Ananda Basu and Rita Basu
ABOUT THE LAB
The Integrated Carbohydrate Physiology and Translation Laboratory of Ananda Basu, M.B.B.S., M.D., and Rita Basu, M.D., focuses on understanding the integrative physiology of glucose metabolism in people with diabetes and people without diabetes.
The Integrated Carbohydrate Physiology and Translation Lab, which is based at the University of Virginia, has several diabetes-related research interests, including:
- The pathophysiology of prediabetes, type 1 diabetes, type 2 diabetes and hypoglycemia
- The role of excess cortisol and carotid bodies in regulating blood glucose in people with and without diabetes
- The biology of metabolic syndrome
- Understanding subcutaneous glucose transport and continuous subcutaneous glucose sensing in type 1 diabetes
- Accelerating closed-loop control for the development of an artificial pancreas for type 1 diabetes that will deliver insulin automatically and with an individualized precision never before possible
The long-term goal of the research team of Drs. Ananda Basu and Rita Basu is to develop rational and effective therapies for the treatment and prevention of diabetes mellitus and its associated complications.
The Integrated Carbohydrate Physiology and Translation Lab research team uses stable and radioactive isotopes, organ catheterization (hepatic, leg and forearm) and mathematical models to answer research questions.
The team assesses the impact of physiological changes in glucose, insulin, glucagon, cortisol, incretins and various substrates (such as free fatty acids) on carbohydrate, fat and protein metabolism in people with diabetes and people without diabetes.
This line of investigation was pioneered by Robert A. Rizza, M.D., of Mayo Clinic. In the late 1970s and early 1980s, Dr.

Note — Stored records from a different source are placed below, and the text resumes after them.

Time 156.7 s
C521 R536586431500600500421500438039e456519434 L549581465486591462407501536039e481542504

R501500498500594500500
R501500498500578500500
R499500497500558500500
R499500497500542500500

Rizza conducted experiments with inpatient clinical research-based IV insulin Biostator — the first artificial pancreas.
The Integrated Carbohydrate Physiology and Translation Lab also studies novel aspects of type 2 diabetes and prediabetes.
Research is directed at developing physiological models to inform, fine-tune and eventually personalize an effective closed-loop control artificial pancreas system for patients with type 1 diabetes using cutting-edge insulin pump and glucose sensor technologies.
Other programs are related to defining the role of carotid bodies in the regulation of blood glucose in humans with and without diabetes and obstructive sleep apnea, and the role of cortisol in modulating liver glucose metabolism in obesity and diabetes.